Hace cuatro días recordé mis vivencias de lo ocurrido el 23 de febrero de 29 años atrás. Considero que lo ocurrido ese día fue el momento de inflexión en la transición española. Fue la ocasión en que quienes tomaron el relevo en el gobierno para los años siguientes supieron leer los límites que no debían traspasar y el horizonte que se les abría. Un año y diez meses después, el 29 O, recibieron los apoyos que necesitaban para actuar, pero conscientes que debía ser dentro de dos coordenadas. O límites. Éstos estaban, en primer lugar, en no remover nada del pasado, como la corona o lo relacionado con el ejército, en esos momentos el poder fáctico más sensible; en no tocar lo relativo a la integración en la OTAN, una decisión tomada de inmediato tras el 23-F con Calvo Sotelo como presidente de gobierno; y en pactar el freno al proceso autonómico, mediante la LOAPA de 1982. El horizonte estaba en la CEE (hoy UE), que iba a suponer la integración del mercado español dentro del comunitario, que conllevó el desmantelamiento de buena parte del tejido industrial y el aprovechamiento de los fondos que desde la CEE irían llegando como "de vía cohesión" y como "estructurales". Eso era lo que llamaron, llamó el PSOE, la modernización de España, que fue acompañada de la extensión de servicios sociales como la educación o la sanidad, que hicieron de España un país al que Alfonso Guerra ya se refirió en 1982 como que "no lo conocerá ni la madre que lo parió". En esos horizontes también estuvo la aplicación de una política económica por un partido socialista con elementos del neoliberalismo que se había empezado a aplicar por Margaret Thatcher y Ronald Reagan desde 1979. Es decir, privatización de empresas públicas, modificación en el campo de las pensiones, abaratamiento del despido, introducción de los contratos basura... Eso también era modernización, tan bien continuada desde 1996 por el PP.

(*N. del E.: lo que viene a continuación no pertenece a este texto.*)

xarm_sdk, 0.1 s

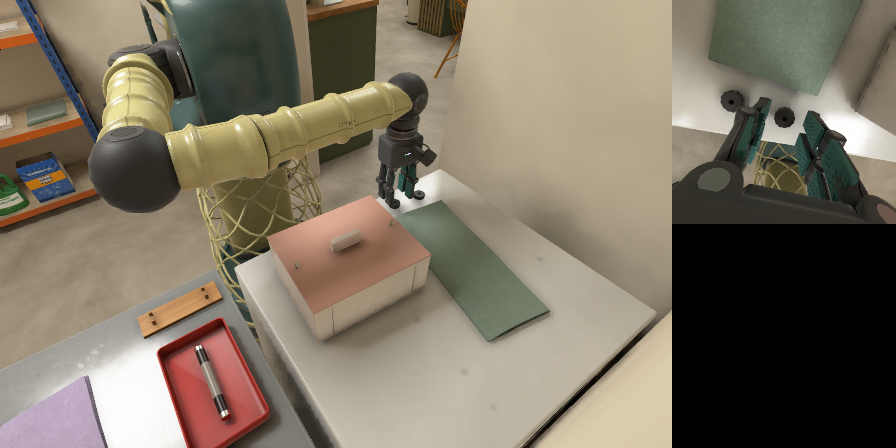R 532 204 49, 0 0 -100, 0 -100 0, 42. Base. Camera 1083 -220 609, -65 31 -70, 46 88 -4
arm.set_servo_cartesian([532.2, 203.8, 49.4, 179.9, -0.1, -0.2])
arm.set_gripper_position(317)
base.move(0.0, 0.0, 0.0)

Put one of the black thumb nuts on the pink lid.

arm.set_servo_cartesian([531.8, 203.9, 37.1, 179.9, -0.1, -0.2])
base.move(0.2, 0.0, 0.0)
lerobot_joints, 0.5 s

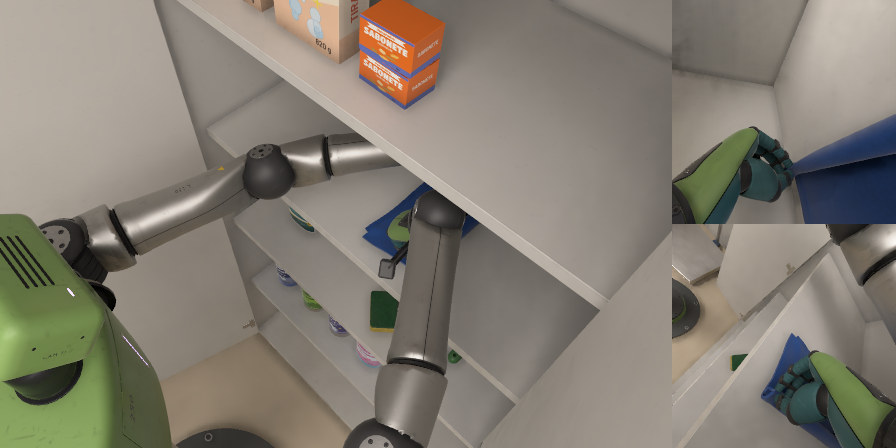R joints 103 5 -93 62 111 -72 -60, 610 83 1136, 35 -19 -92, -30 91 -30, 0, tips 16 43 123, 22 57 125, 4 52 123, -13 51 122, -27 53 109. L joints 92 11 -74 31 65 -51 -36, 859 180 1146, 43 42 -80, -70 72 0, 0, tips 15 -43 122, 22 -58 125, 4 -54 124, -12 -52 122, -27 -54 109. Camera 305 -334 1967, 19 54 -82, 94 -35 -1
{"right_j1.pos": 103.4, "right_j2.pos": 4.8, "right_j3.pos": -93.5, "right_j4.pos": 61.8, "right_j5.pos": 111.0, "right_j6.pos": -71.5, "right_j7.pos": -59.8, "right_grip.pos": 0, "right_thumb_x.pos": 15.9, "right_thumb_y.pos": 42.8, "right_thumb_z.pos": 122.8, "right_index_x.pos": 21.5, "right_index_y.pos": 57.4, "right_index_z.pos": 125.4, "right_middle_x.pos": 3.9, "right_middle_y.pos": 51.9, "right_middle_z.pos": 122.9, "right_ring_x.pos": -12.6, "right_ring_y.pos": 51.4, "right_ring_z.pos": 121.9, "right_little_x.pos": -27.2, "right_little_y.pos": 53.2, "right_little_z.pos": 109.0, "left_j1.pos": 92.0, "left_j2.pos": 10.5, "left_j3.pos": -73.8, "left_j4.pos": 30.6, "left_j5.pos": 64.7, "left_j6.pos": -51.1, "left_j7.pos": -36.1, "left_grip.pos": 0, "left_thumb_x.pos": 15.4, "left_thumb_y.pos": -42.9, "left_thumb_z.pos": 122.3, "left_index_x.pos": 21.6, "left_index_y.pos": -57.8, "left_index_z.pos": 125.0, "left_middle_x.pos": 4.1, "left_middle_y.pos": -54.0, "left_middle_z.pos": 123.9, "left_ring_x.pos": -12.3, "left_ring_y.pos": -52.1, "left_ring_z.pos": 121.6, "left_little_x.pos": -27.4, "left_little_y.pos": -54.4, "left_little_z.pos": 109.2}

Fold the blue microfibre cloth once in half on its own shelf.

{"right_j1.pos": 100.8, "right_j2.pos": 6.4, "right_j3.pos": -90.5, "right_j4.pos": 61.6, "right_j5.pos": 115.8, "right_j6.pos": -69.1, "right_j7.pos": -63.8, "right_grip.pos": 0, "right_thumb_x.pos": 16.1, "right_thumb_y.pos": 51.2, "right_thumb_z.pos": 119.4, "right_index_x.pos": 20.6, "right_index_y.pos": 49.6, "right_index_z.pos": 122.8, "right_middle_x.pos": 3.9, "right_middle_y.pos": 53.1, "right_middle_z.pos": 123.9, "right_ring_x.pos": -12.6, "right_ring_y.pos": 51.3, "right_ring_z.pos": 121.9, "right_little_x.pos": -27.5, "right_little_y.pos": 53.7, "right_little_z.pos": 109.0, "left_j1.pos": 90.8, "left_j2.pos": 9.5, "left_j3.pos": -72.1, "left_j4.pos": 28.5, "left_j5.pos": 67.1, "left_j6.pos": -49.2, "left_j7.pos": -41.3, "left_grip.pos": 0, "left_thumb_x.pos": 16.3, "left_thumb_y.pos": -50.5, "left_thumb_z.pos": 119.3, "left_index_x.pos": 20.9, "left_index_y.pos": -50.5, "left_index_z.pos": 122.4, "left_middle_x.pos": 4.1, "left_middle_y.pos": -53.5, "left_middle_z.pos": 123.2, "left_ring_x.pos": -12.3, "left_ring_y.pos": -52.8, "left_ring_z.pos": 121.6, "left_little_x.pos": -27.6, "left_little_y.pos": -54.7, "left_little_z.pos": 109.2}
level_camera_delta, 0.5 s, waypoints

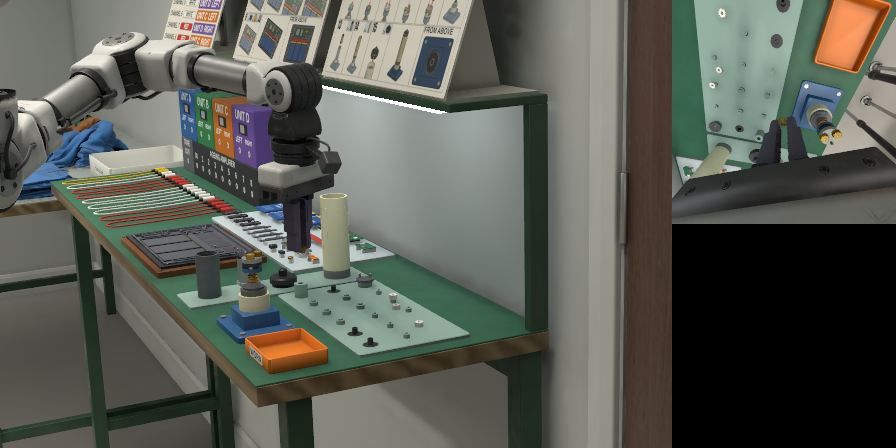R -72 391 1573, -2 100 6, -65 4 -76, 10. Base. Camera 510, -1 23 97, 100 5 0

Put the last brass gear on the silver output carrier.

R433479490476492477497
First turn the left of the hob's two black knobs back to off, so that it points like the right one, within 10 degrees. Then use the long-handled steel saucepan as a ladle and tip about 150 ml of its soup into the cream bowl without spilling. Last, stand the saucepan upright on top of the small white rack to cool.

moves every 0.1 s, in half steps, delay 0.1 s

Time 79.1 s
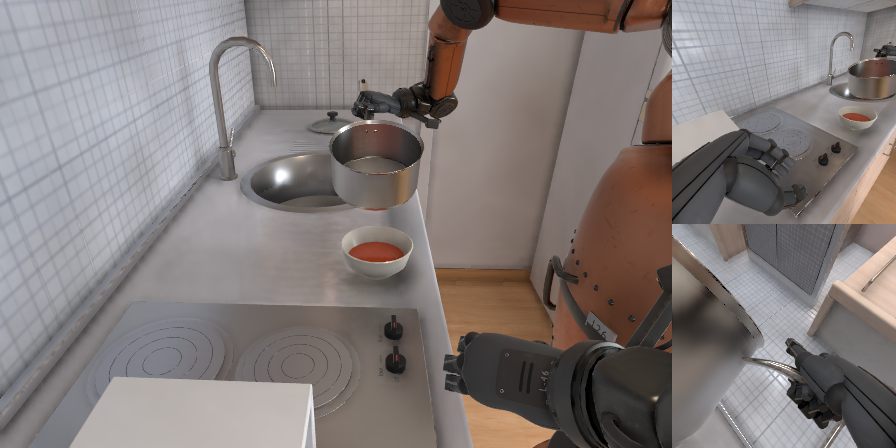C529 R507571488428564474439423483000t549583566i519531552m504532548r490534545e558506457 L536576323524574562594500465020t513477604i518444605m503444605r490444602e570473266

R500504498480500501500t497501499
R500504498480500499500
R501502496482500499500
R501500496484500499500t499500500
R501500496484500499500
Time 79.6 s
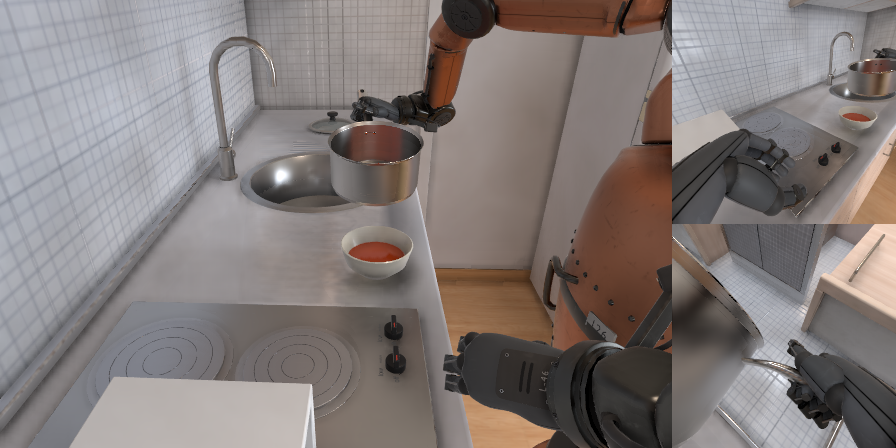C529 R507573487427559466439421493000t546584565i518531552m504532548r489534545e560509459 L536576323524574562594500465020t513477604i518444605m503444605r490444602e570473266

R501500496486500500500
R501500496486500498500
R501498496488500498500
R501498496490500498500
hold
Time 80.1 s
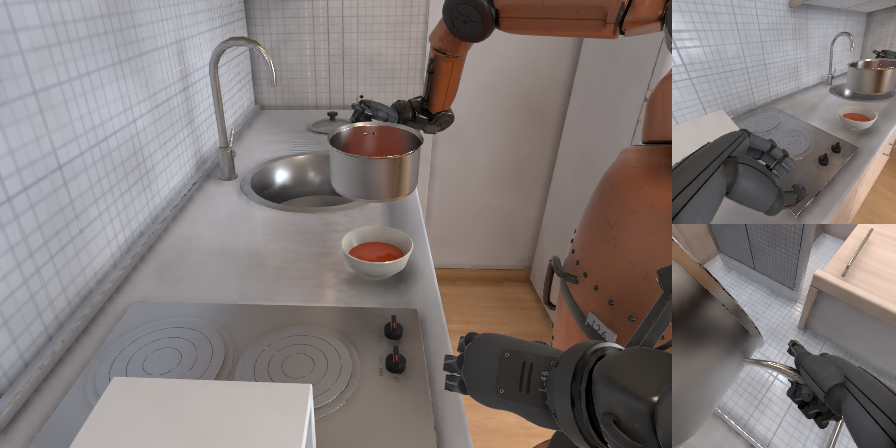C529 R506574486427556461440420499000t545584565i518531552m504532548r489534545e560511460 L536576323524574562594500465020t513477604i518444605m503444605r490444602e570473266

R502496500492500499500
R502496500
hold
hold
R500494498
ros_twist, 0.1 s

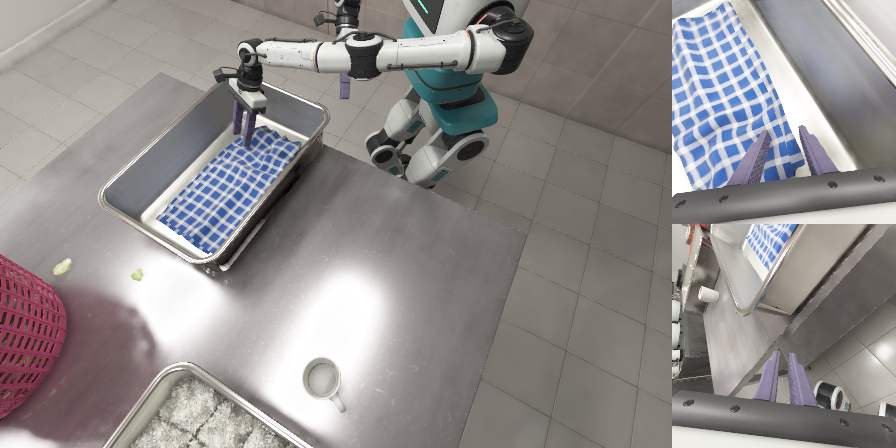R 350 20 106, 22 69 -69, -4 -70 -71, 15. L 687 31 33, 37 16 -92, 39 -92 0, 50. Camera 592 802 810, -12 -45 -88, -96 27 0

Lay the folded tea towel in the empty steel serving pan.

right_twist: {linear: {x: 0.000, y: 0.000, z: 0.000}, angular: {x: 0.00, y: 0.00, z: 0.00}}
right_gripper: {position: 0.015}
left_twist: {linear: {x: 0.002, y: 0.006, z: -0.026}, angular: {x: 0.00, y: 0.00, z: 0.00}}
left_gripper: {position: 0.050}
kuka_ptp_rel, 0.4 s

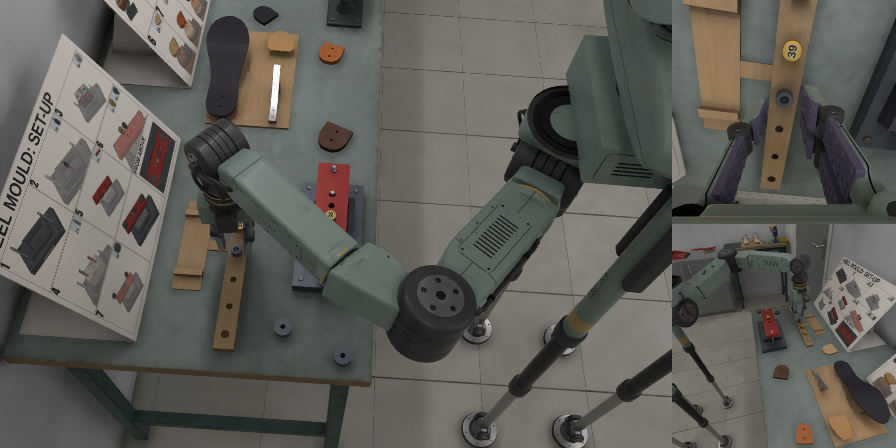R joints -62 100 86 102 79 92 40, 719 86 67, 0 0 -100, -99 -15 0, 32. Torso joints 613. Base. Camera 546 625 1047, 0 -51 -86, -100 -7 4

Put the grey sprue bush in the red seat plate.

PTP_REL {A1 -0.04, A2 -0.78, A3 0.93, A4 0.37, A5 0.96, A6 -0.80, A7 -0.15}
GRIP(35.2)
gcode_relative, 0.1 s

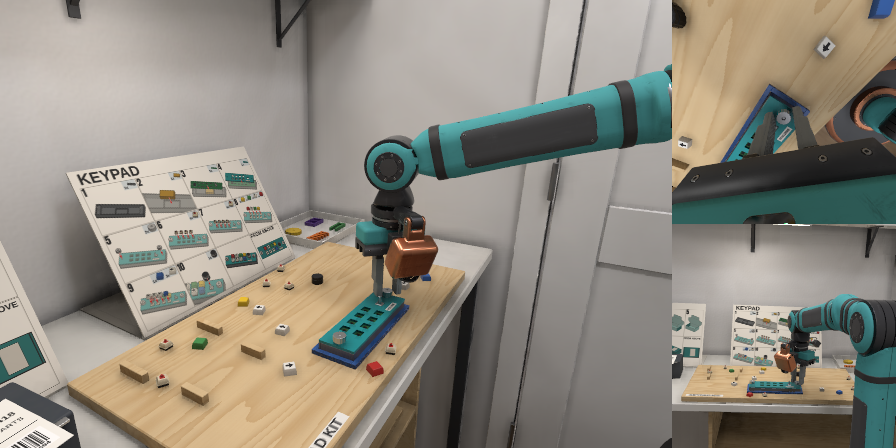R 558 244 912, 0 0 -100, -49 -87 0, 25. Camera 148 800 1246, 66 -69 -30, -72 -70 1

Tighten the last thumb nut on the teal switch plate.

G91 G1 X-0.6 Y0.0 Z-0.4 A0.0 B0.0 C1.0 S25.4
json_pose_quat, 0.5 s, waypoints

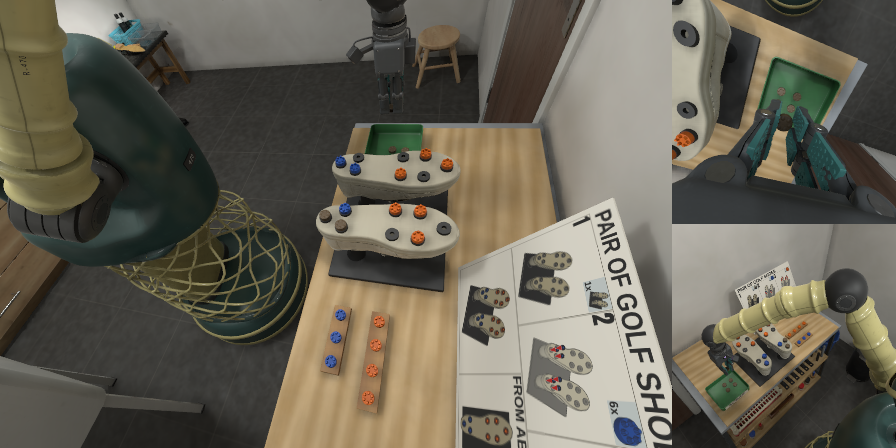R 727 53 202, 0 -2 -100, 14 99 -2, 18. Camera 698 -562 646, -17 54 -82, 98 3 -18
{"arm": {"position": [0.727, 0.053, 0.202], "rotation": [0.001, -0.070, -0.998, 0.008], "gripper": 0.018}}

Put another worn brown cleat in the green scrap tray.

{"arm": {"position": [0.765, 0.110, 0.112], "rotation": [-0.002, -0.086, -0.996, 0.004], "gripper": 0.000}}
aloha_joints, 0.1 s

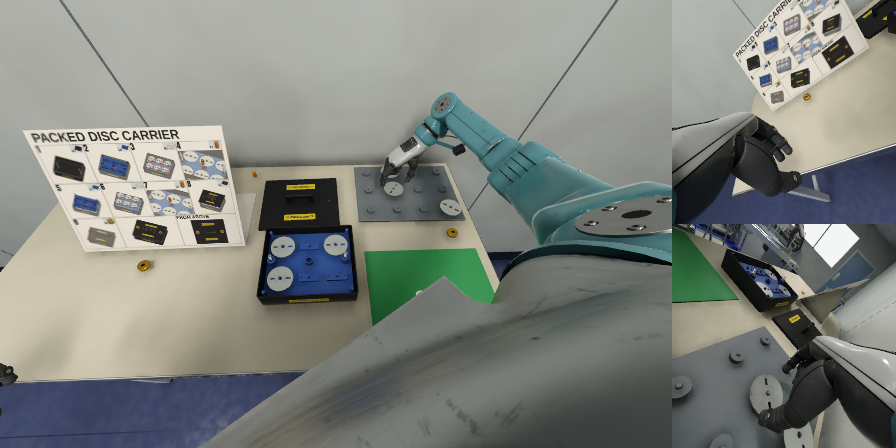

Se ha escrito mucho sobre el acontecimiento. Personalmente me quedo con Amadeo Martínez Inglés, coronel del ejército por aquel entonces, que escribió años después, en 2001, un libro que tituló 23-F. El golpe que nunca existió. Analiza muy bien lo ocurrido antes, durante y poco después del célebre día. Concluye que sirvió para consolidar la corona, chapuzas de todo tipo aparte.
Pero no sólo. Desde el 23-F nada volvió a ser como antes. Esa fecha acalló a buena parte de las voces más críticas de la izquierda, siempre desde el argumento de "tener lo menos malo". El último grito de esa izquierda, eco de lo que quedaba de la lucha antifranquista, fue el referéndum de la OTAN de 1986, tras el cual se inició una fase nueva política en el país y en la recomposición de parte de esas voces críticas, que tendría en la IU de los años 90 una de las expresiones más peculiares. Unas secuelas del 23-F que posibilitaron que se amordazara y cooptara a buena parte del antifranquismo, y dejara que los sectores del franquismo y los gobiernos de transición pudieran quedarse en sus antiguos puestos o dedicarse libremente a sus nuevos negocios.